Remembering The Day Half My Heart Got Wings
“The times you lived through, the people you shared those times with — nothing brings it all to life like an old mix tape. It does a better job of storing up memories than actual brain tissue can do. Every mix tape tells a story. Put them together, and they can add up to the story of a life.”
― Rob Sheffield, Love Is a Mix Tape
Recently I was asked to write about how it’s been the last three years since my dear Sarah’s death. The last month has been one of many struggles personally and internally with ‘coach’ doing her best to bust open the rusty chest. I usually seem to resist in my own way by attempting to appear much stronger than I actually am. But then on the hot car ride, more like a convection oven on wheels with no air conditioning in the hot Texas sun, to whatever residence I’m currently occupying are the awaiting late nights and very lonely tears in whatever solitude I might find.
The one thing I am coming to understand that no matter how much you consciously or unconsciously try to either force progress or resistance, the moment only seems to reveal itself when it’s time. Mind you this is not a conscious resistance but more one of years of conditioning.

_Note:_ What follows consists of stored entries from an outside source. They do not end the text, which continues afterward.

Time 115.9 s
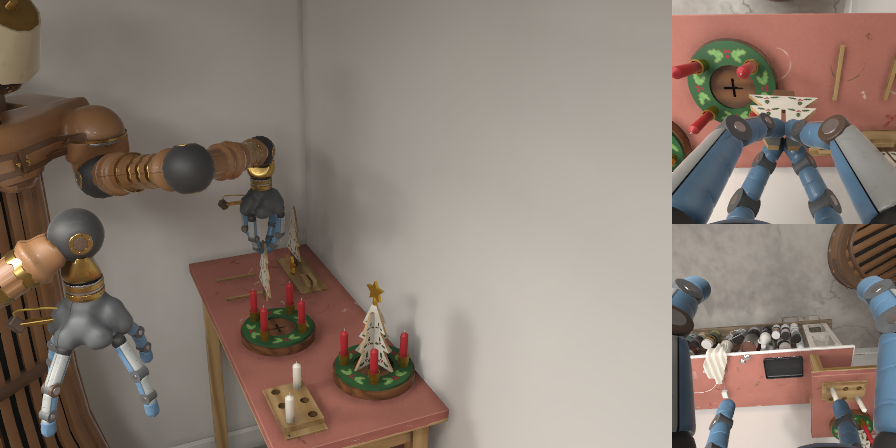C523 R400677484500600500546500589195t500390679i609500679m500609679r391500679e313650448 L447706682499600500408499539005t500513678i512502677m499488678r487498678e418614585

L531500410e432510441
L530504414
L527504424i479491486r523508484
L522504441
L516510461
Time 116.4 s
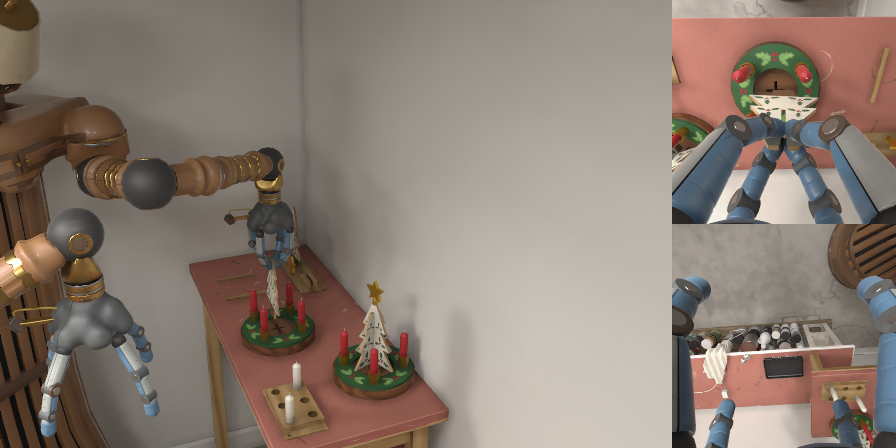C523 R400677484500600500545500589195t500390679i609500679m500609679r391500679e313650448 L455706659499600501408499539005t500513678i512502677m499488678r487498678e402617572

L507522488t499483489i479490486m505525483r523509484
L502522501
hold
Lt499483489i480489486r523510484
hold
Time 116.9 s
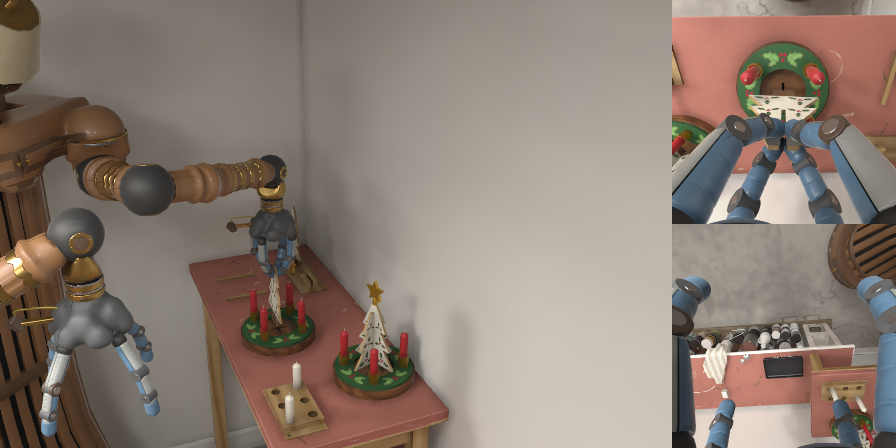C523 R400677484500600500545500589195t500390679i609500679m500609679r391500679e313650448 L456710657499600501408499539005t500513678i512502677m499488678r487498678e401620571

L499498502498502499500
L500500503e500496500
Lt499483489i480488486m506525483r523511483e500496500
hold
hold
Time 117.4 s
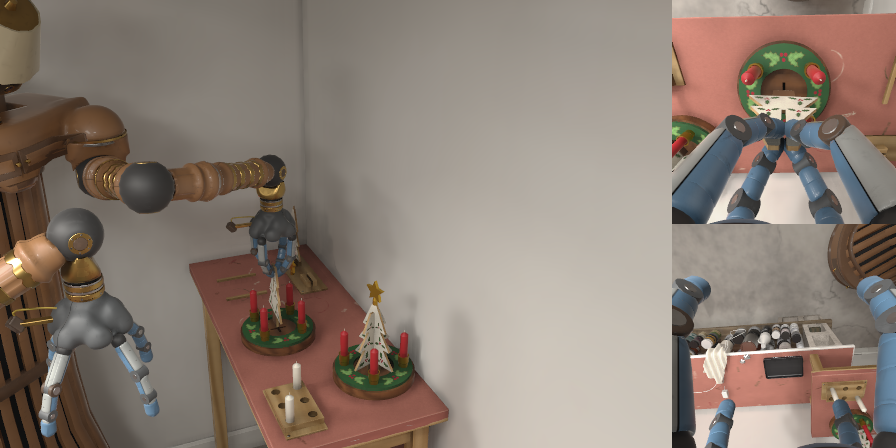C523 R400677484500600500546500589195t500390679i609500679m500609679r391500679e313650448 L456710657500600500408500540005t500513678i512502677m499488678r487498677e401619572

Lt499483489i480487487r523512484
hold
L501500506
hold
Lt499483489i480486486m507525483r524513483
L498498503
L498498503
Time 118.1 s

This has often led to much frustration on my part behind a curtain of smiles and laughter. Nevertheless, I have been wanting and wishing for this much needed painful moment like “Lasterday” as our 6 year-old says.
With the struggles and seemingly endless supply of frustrations of everyday life something either good or bad was bound to happen. Knowing and subsequently feeling the almost familiar impending doom of something unidentifiably, uncomfortable and scary about to reveal itself, all I could do was wait for whatever it was that was about to happen. Usually, these feelings come with some form of outwardly aggressive behaviors that lead to some unpleasant event. However, the moment that I had been wanting and needing the last 3.5 years would finally reveal itself.

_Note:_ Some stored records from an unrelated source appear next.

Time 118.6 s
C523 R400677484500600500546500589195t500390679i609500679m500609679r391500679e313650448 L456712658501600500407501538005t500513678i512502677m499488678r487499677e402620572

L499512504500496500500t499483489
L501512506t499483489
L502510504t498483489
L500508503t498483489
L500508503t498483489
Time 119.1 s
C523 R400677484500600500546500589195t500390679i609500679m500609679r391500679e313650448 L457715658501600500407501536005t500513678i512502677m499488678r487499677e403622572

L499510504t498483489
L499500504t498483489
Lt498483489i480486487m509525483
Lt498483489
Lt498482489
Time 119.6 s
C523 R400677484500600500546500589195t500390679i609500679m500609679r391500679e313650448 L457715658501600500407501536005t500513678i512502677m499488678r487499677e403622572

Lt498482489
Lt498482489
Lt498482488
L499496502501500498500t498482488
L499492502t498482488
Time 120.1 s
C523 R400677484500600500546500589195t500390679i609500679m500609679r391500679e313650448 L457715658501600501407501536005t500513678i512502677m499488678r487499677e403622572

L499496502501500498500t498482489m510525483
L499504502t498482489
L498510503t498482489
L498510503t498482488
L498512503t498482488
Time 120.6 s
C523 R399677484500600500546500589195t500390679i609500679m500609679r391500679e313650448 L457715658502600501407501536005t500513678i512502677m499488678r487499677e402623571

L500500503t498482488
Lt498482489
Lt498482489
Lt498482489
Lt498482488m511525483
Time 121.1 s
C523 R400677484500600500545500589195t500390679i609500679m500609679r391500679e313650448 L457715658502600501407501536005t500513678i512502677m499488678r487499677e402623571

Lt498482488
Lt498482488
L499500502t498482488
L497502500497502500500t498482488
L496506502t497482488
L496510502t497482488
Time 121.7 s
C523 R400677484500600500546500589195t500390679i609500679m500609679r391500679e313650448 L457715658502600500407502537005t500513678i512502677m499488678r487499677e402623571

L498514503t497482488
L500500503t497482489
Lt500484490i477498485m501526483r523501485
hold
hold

I’m not actually sure why this particular time was the right time for this level of grief but nevertheless it would happen. I’m usually pretty damn good at covering up a lot of painful feelings through my humor but Texas struggles seem to be the site of more and more private tears. Maybe it’s just part of the process but “coach” has been gentle and we have trusted and allowed her guidance. The total mental exhaustion sometimes doesn’t leave much energy for writing. And in these times solitude and rest seem to be about the only event in which I can muster any energy.
The struggles of living in an internal world that most can’t comprehend and an outer world that I don’t fit in bares a very heavy weight on both my mind and my heart. And particularly when I feel like I’m trying to move through life with shoes made of concrete are the times when I want to quickly pick up the phone and call Sarah for her guidance and reassurance. The reality of the loneliness and emptiness of every such situation the last 3.5 years since her death only brings about tears with little to laugh about when I selfishly need her right then. And the emptiness seems not able to be filled by anyone but her still at this time. I have searched but diamonds like that are not easily found.
These past few weeks have brought the feelings of loneliness, abandonment and grief that I buried back in February 2015 and has been recently staring me in the face. Only when I didn’t avoid the eye contact with my demon did the finality and the pain of her death bring me to my knees in anguish. My eyes swollen many mornings from several long nights of stinging tears made me look like I had taken a beating from a prized fighter. It wasn’t until I was reading a former blog post called Passing The Torch that I realized that one possible contributing factor was that her approaching birthday of July 11th was drawing near. This just seemed to make the grief that much more painful. I knew that I had been missing her but her birthday just seemed to creep up on me like a dark figure until there was no escape from the shadowed figure. I didn’t want anyone else’s comfort. I wanted HER and ONLY HER. The only way I was able to explain how it felt was like it was the day of her death and my heart was hemorrhaging. I just hurt all over.
A most well voiced lady one day wrote and spoke about death so eloquently. Dr. Maya Angelou, describes this feeling perfectly…..
When I Think Of Death
When I think of death, and of late the idea has come with
alarming frequency, I seem at peace with the idea that a day
will dawn when I will no longer be among those living in this
valley of strange humors.
I can accept the idea of my own demise, but I am unable to
accept the death of anyone else.
I find it impossible to let a friend or relative go into that
country of no return.
Disbelief becomes my close companion, and anger follows in
I answer the heroic question ‘Death, where is thy sting?
‘ with ‘ it is here in my heart and mind and memories.’
Very simply put I have been lost since the day Sarah took her last breath. I was fortunate to have been in the room when she did that very thing. She and I both made a promise that we would be in each other’s lives until the very end. I, honestly, never thought that it would be so soon but I was blessed to have seen and been a part of many different areas and roles of her life. My life was blessed, as well as, 1000’s of other people mainly other addicts and alcoholics that she chose to plant the initial seed of recovery in some way into their lives. And to have she and her husband Doug at my undergraduate college graduation several years back was a day that I couldn’t stop smiling. I look forward to joining her, at some point, once again in an effort to make part of my heart whole again. For 15 years, I was blessed to have a beautiful, authentic and loving creature touch mine in a way that I will respectfully always call her my “Chosen Mom.” Because the day she died was the day that half of my heart also got wings.